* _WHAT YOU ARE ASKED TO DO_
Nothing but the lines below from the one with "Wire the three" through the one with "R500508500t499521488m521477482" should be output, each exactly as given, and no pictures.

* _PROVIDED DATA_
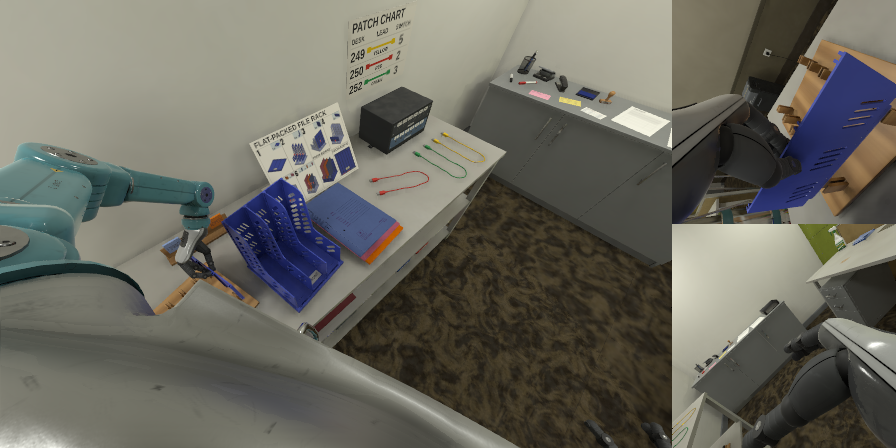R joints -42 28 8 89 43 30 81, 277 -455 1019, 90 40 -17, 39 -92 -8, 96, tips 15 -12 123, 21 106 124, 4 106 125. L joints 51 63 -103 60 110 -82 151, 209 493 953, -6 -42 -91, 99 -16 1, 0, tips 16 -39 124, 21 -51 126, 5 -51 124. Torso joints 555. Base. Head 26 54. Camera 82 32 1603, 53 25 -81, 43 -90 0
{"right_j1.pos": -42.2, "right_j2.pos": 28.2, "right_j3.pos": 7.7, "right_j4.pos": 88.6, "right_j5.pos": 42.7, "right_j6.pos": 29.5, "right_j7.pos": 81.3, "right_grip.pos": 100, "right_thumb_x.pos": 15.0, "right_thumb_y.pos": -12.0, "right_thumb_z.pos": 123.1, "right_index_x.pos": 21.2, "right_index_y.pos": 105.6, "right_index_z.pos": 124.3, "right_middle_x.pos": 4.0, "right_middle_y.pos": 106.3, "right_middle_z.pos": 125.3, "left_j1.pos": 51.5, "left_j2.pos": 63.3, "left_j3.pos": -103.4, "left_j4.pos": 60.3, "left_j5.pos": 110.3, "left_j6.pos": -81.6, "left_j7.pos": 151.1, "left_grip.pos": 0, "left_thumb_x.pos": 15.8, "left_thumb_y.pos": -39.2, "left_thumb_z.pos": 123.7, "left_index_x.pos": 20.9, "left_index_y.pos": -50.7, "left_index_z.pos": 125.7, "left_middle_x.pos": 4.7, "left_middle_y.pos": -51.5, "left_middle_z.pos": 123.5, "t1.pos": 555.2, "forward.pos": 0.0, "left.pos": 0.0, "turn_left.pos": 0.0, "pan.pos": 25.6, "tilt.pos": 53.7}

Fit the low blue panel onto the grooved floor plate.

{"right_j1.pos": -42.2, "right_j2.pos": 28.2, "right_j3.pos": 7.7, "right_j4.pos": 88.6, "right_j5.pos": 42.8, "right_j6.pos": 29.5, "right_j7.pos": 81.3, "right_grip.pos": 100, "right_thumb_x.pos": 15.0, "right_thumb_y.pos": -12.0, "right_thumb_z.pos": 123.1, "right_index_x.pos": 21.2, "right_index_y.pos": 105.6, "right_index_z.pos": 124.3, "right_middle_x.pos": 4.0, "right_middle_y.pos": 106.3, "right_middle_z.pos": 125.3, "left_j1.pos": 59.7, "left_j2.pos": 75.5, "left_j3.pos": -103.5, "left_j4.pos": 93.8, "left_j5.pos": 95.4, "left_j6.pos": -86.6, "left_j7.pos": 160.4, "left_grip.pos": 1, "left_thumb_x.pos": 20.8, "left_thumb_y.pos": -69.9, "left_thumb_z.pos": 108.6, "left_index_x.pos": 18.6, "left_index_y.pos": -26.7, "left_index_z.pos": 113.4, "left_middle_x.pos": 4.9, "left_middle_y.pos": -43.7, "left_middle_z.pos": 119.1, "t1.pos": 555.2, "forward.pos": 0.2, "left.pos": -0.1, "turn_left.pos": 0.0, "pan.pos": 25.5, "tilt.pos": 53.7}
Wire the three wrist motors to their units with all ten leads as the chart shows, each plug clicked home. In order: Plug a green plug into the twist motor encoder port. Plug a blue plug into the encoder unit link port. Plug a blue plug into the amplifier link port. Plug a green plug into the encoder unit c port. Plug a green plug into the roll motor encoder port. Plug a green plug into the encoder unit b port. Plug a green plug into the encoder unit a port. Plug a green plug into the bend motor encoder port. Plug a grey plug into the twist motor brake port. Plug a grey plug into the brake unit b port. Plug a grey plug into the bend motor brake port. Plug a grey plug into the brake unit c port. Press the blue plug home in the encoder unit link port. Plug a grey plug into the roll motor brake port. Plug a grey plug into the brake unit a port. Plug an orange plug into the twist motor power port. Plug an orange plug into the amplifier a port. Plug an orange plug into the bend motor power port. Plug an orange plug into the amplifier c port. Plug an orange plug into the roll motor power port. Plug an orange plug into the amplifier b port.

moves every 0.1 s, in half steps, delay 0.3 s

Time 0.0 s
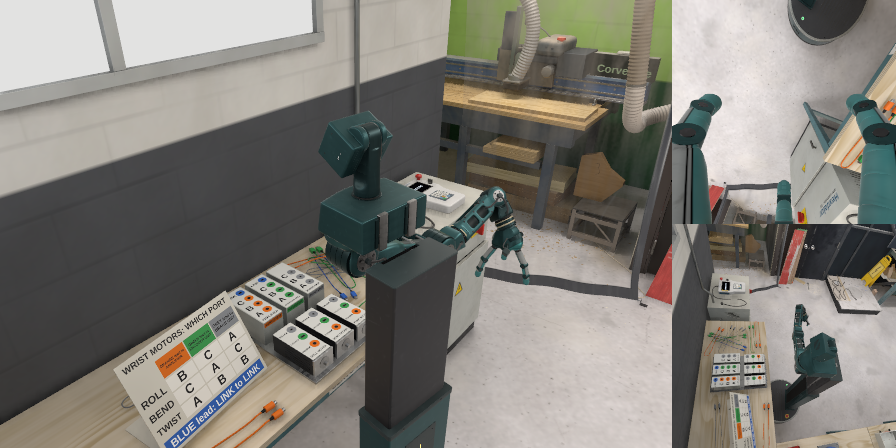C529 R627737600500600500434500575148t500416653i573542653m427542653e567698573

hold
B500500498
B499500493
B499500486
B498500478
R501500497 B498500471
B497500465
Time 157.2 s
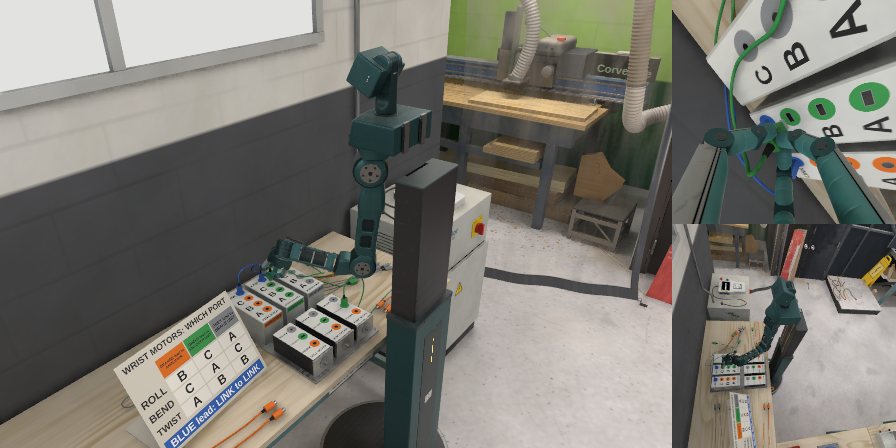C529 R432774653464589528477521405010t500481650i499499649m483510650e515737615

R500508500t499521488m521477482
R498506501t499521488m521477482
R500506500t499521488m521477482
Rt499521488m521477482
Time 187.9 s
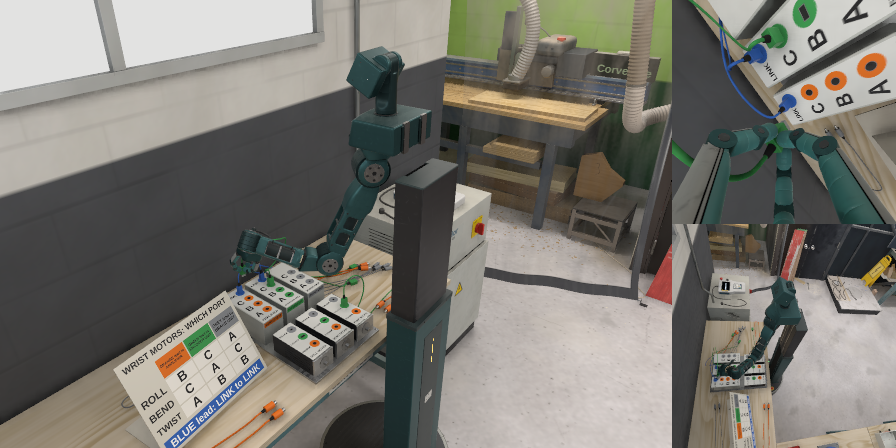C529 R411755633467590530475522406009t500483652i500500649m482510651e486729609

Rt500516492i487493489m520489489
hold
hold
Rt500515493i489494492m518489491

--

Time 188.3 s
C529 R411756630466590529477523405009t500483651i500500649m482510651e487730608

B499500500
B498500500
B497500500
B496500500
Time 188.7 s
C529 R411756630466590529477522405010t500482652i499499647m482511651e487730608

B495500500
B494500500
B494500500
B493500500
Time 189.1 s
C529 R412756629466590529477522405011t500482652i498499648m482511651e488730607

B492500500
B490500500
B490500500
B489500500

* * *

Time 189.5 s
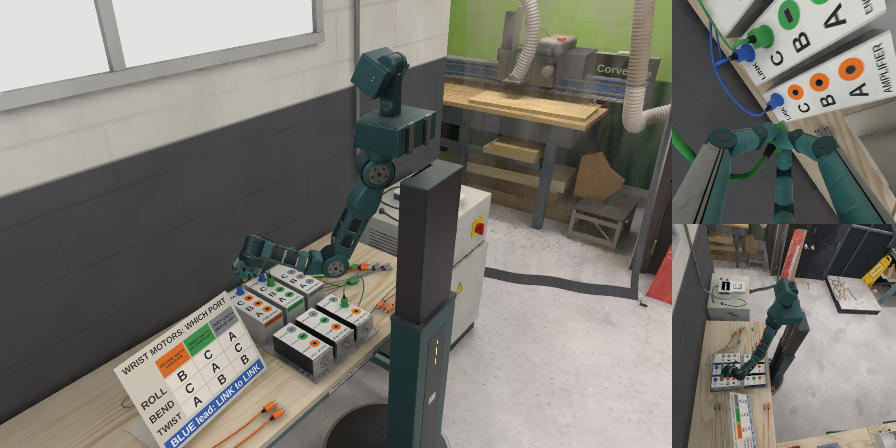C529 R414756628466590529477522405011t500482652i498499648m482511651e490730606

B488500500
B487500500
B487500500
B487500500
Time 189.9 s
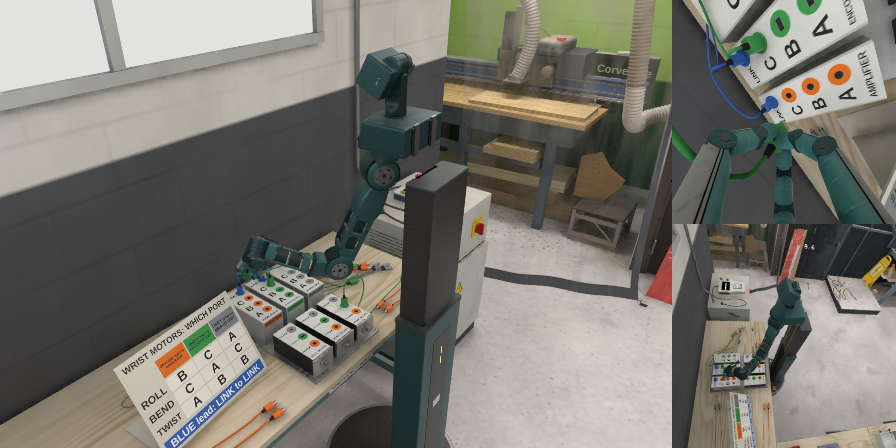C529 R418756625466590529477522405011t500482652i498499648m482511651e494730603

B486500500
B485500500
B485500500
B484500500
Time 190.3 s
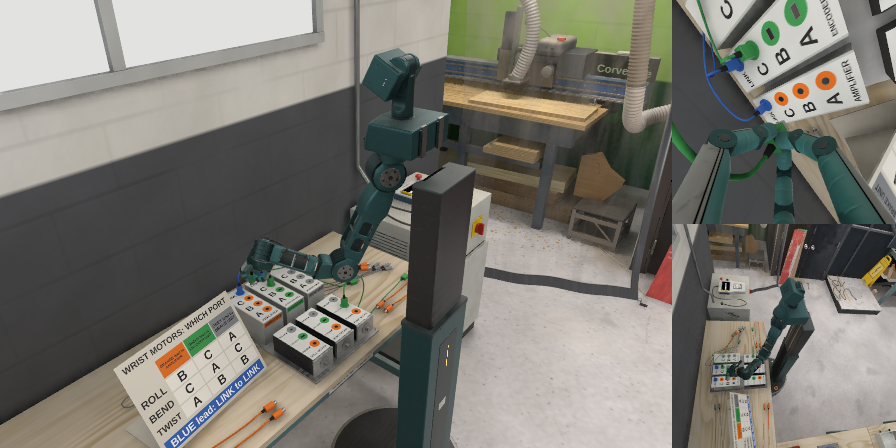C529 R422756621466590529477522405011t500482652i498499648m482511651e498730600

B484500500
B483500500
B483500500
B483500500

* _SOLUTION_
Wire the three wrist motors to their units with all ten leads as the chart shows, each plug clicked home. In order: Plug a green plug into the twist motor encoder port. Plug a blue plug into the encoder unit link port. Plug a blue plug into the amplifier link port. Plug a green plug into the encoder unit c port. Plug a green plug into the roll motor encoder port. Plug a green plug into the encoder unit b port. Plug a green plug into the encoder unit a port. Plug a green plug into the bend motor encoder port. Plug a grey plug into the twist motor brake port. Plug a grey plug into the brake unit b port. Plug a grey plug into the bend motor brake port. Plug a grey plug into the brake unit c port. Press the blue plug home in the encoder unit link port. Plug a grey plug into the roll motor brake port. Plug a grey plug into the brake unit a port. Plug an orange plug into the twist motor power port. Plug an orange plug into the amplifier a port. Plug an orange plug into the bend motor power port. Plug an orange plug into the amplifier c port. Plug an orange plug into the roll motor power port. Plug an orange plug into the amplifier b port.

moves every 0.1 s, in half steps, delay 0.3 s

Time 0.0 s
C529 R627737600500600500434500575148t500416653i573542653m427542653e567698573

hold
B500500498
B499500493
B499500486
B498500478
R501500497 B498500471
B497500465
Time 157.2 s
C529 R432774653464589528477521405010t500481650i499499649m483510650e515737615

R500508500t499521488m521477482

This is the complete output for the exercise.